Technological solutions like cryptographic hashes and distributed ledger entries have been pitched as solutions for chain of custody concerns, serving a bit like a notary system. However, those solutions may be insufficient to adequately account for the human observers whose testimony may still be necessary to authenticate digital evidence. Instead, the combination of technological authenticity markers and supervisory testimony would help shore up any gaps in the chain of custody and enhance authentication for accountability purposes. While technological solutions will be discussed, the workshop has primarily explored how both human and technological protocols are essential. Together, these robust protocols could be a new frontier in authentication.

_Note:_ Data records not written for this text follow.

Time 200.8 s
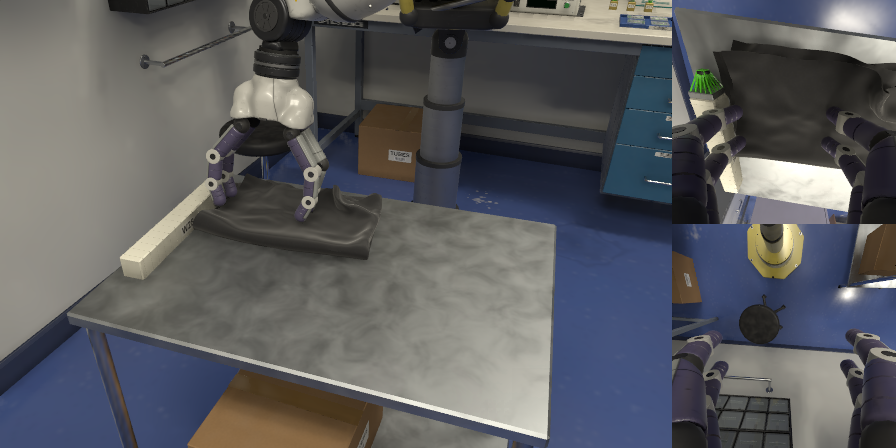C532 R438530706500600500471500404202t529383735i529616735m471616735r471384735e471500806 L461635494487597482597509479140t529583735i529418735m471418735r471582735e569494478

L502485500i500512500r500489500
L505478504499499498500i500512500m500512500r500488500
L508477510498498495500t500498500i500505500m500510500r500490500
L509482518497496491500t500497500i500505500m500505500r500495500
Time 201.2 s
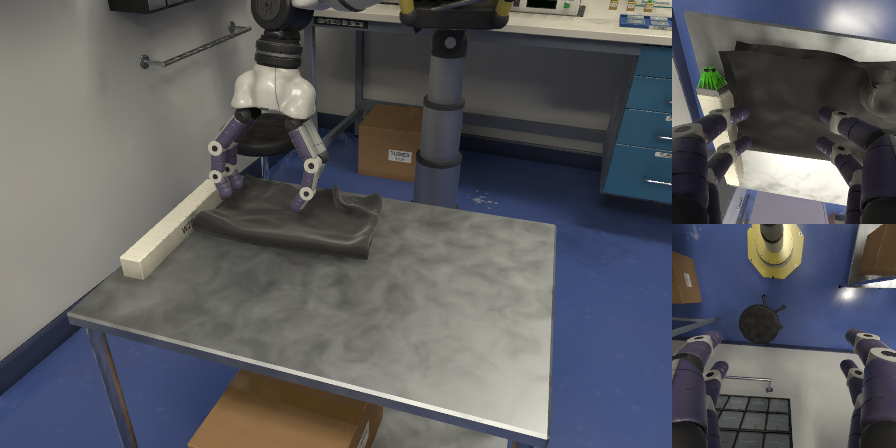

• Asynchronous supervision: A supervisor would train new cohorts of field observers with an established protocol to ensure the authenticity of the collected data and reliability of the collection methods. This could include corroborating data, like photos or videos of the field process itself. A supervisor could also conduct debriefs with their observers to affirm that the collection protocol was followed at the time that specific evidence was collected. 
• Direct supervision synchronous with the moment of capture: For example, a supervisor may text back and forth with a field observer at the moment they collect evidence. Alternatively, the field observer may livestream the evidence collection with their supervisor.
• Development of uniform collection protocols: Hosting organizations that employ supervisors must develop uniform collection protocols to be used in the field. As part of these protocols, organizations should also contemplate ways to maintain impartiality and neutrality in the collection of their data, and consider common or likely rules of evidence.